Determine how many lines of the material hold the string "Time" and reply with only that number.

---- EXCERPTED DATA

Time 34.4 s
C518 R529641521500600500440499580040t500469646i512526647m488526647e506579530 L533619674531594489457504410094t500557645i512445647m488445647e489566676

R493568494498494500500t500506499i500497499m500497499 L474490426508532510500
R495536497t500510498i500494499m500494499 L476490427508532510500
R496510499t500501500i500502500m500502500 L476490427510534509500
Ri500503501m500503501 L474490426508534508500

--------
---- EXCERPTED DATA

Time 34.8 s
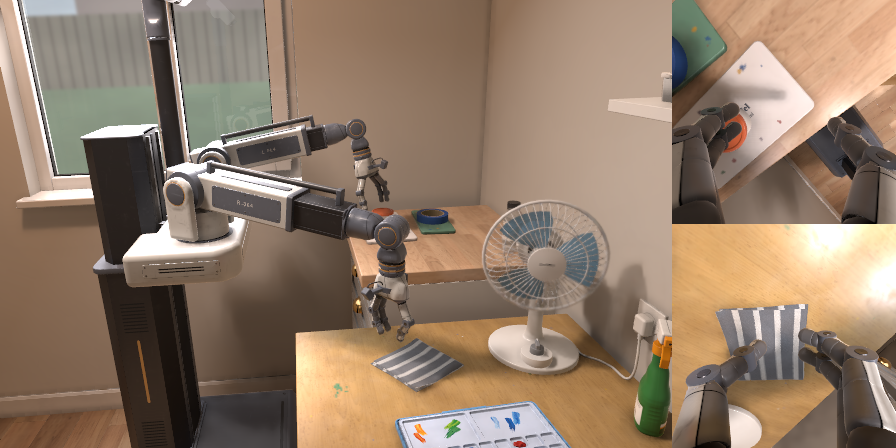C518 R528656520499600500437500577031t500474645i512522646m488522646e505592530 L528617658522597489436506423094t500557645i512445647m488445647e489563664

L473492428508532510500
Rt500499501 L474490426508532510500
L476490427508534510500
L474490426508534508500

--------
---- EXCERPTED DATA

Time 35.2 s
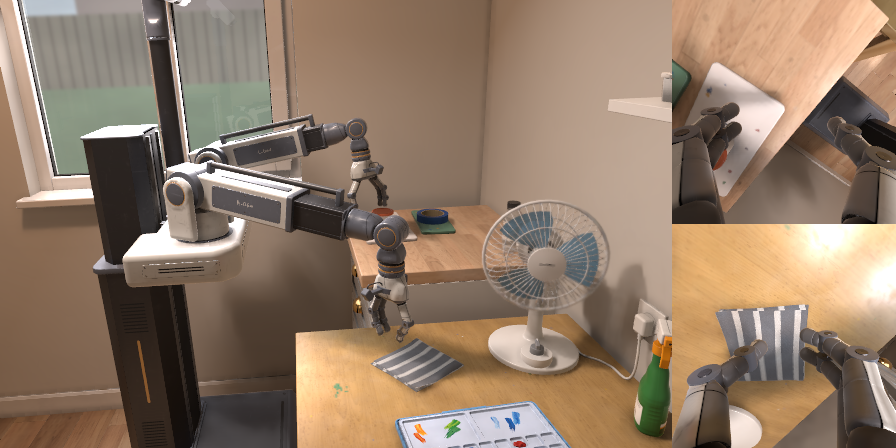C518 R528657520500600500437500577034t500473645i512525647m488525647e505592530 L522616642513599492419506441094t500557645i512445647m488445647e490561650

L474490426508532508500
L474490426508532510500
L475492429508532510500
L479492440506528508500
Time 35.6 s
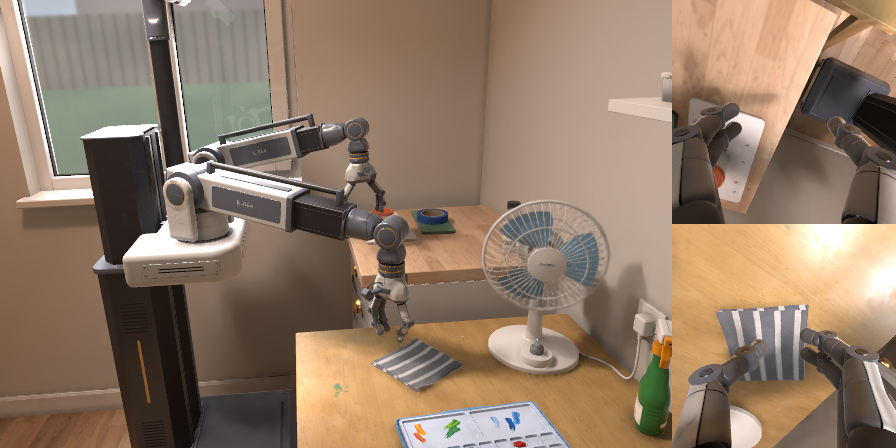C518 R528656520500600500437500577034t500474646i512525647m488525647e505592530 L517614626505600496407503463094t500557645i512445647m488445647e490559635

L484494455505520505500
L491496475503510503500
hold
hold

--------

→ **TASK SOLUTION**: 4